Scholars such as MacCulloch, Bates and Beckwith & Tiller class it as "receptionism". In describing Cranmer's changes to the communion service in the 1552 Book of Common Prayer, Colin Buchanan writes, "the only 'moment' is reception—and the only point where the bread and wine signify the body and blood is at reception", when the communicants remembered Christ's offering of himself on the cross.

It was also held in some form by Richard Hooker. According to him, the bread is unchanged at the blessing of the priest, but becomes an effectual spiritual sign when received by someone in faith.

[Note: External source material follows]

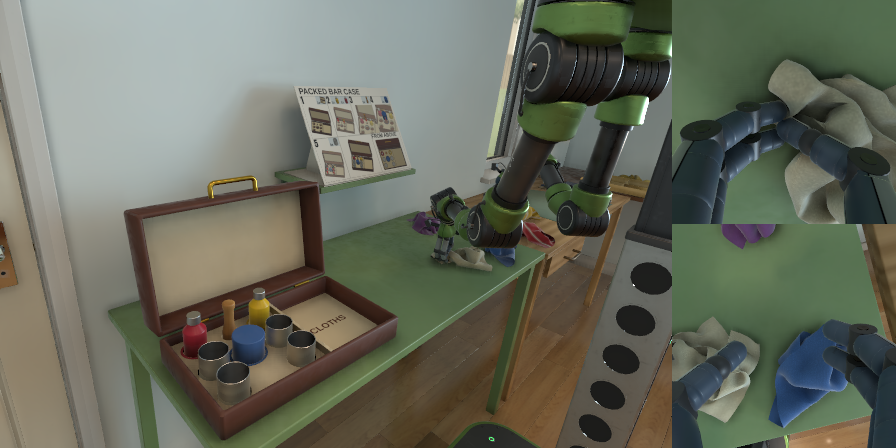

This Eucharistic teaching was commonly held by 16th and 17th-century Anglican theologians. It was characteristic of 17th century thought to "insist on the real presence of Christ in the Eucharist, but to profess agnosticism concerning the manner of the presence ..." It remained "the dominant theological position in the Church of England until the Oxford Movement in the early nineteenth century, with varying degrees of emphasis". It is important to remember that it is "a doctrine of the real presence" but one which "relates the presence primarily to the worthy receiver rather than to the elements of bread and wine".

Receptionism rules out the practice of Eucharistic adoration, a practice that in any case most Protestants reject as unscriptural.

==Methodism==
The Twenty-five Articles of Religion of Methodism inherited "Of the Lord’s Supper" from the Thirty-Nine Articles of Religion of Anglicanism:

The Supper of the Lord is not only a sign of the love that Christians ought to have among themselves one to another, but rather is a sacrament of our redemption by Christ’s death; insomuch that, to such as rightly, worthily, and with faith receive the same, the bread which we break is a partaking of the body of Christ; and likewise the cup of blessing is a partaking of the blood of Christ. Transubstantiation, or the change of the substance of bread and wine in the Supper of our Lord, cannot be proved by Holy Writ, but is repugnant to the plain words of Scripture, overthroweth the nature of a sacrament, and hath given occasion to many superstitions. The body of Christ is given, taken, and eaten in the Supper, only after a heavenly and spiritual manner. And the mean whereby the body of Christ is received and eaten in the Supper is faith. The Sacrament of the Lord’s Supper was not by Christ’s ordinance reserved, carried about, lifted up, or worshiped.

The Reformed theology of receptionism, or the real spiritual presence, is the view held by Methodists "and is well presented in the Holy Communion hymns of Charles Wesley."

==Rejection of Receptionism==
The Roman Catholic and Lutheran traditions of Christianity reject the doctrine of receptionism as both denominations teach a corporeal presence of Christ in the Eucharist.

===Catholic Church===
The 16th-century Council of Trent condemned this teaching, declaring that "if any one saith, that, after the consecration is completed, the body and blood of our Lord Jesus Christ are not in the admirable sacrament of the Eucharist, but (are there) only during the use, whilst it is being taken, and not either before or after; and that, in the hosts, or consecrated particles, which are reserved or which remain after communion, the true Body of the Lord remaineth not; let him be anathema".

The Catholic Church's rejection of receptionism was reaffirmed by Pope Paul VI in his papal encyclical Mysterium fidei of 3 September 1965. Citing Origen, Hippolytus of Rome, Novatian and Cyril of Alexandria, he stated: "The Catholic Church has always displayed and still displays this latria that ought to be paid to the Sacrament of the Eucharist, both during Mass and outside of it, by taking the greatest possible care of consecrated Hosts, by exposing them to the solemn veneration of the faithful, and by carrying them about in processions to the joy of great numbers of the people."

===Lutheran Churches===
The position regarding the real presence of Christ in the Eucharist in Lutheranism is the sacramental union: the consecrated bread is united with the body of Christ and the consecrated wine is united with the blood of Christ by virtue of Christ's original institution with the result that anyone eating and drinking these "elements"—the consecrated bread and wine—really eats and drinks the physical body and blood of Christ as well.